In Ethereum, none of these are needed: if the requirements necessary for the contract can be placed in the blockchain, then they will be placed in the blockchain. This is an environment that requires no trust and almost no cost.
Don't think that it will be troublesome to transfer your existing contracts to the blockchain. Think about the thousands of small contracts that you have rejected because they are not economically feasible or do not have sufficient legal protection.
DAOHere is a simple example: imagine you have a small business with a friend. Lawyers and accountants are expensive, and having complete trust in letting a single partner take care of the account books may make you nervous (it may even be an opportunity for fraud). You can try multiple partners to take care of the account books together, but as long as the agreement is not strictly followed, fraud may occur.
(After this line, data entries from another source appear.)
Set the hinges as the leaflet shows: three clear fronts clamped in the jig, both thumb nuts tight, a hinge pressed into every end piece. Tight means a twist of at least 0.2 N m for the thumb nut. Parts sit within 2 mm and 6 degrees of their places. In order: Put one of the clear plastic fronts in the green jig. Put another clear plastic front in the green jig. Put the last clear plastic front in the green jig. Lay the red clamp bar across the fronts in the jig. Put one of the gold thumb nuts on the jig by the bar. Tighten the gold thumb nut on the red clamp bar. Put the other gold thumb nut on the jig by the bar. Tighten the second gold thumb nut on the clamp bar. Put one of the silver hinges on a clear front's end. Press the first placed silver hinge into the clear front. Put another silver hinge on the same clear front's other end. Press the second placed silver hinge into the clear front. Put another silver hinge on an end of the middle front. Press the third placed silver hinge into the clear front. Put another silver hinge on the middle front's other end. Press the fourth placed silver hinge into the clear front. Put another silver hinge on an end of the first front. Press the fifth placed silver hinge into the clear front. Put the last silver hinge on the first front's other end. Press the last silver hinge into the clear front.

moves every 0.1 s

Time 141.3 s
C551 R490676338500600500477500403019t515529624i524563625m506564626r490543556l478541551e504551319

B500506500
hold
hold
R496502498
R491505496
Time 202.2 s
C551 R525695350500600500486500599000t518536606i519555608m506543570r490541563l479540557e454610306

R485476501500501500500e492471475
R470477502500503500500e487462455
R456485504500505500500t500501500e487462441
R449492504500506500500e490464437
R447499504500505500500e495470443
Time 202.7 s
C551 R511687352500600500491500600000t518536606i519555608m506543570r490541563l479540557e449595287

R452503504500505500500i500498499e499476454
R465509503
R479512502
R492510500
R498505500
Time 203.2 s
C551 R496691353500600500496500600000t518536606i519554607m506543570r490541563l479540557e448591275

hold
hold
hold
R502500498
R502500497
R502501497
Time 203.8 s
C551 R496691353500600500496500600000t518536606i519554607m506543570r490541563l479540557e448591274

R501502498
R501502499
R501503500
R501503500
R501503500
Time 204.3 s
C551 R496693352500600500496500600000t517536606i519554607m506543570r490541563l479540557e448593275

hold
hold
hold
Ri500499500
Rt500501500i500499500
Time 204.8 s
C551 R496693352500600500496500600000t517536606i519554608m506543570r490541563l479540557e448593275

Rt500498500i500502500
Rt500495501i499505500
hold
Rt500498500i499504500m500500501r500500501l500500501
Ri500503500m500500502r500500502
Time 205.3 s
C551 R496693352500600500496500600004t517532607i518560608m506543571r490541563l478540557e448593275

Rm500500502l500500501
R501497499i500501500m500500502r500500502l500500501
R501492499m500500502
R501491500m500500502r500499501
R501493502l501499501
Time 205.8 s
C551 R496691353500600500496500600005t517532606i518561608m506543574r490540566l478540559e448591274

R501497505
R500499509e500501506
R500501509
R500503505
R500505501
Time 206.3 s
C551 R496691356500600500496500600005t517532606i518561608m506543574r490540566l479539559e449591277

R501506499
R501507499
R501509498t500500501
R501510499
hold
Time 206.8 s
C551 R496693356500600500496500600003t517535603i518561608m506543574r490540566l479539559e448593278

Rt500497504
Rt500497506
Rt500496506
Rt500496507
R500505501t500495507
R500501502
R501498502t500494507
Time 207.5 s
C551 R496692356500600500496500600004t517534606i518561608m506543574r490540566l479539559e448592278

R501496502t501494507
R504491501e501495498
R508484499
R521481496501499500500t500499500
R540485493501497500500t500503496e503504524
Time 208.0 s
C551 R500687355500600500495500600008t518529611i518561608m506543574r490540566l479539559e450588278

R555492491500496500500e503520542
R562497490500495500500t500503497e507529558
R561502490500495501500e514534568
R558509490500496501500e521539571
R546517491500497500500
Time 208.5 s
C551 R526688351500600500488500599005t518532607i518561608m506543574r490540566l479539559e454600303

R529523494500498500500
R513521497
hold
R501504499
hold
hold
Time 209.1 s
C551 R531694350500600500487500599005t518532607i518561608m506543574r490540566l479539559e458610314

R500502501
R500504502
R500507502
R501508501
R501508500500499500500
Using smart contracts, the company’s ownership and the terms of fund distribution can be specified in detail from the beginning. The way the smart contract is signed is that the contract can be changed only if most owners approve it. Such smart contracts can be obtained like open source software, and you don't even have to hire your own programmers to replace accountants and lawyers.
Such a smart contract can immediately determine the distribution proportionally. The distribution of income from lemonade stations by a few young people can be as transparent as the distribution of income by sovereign funds to the billions of citizens who own funds. In both cases, the cost of such transparency may be less than a cent per dollar.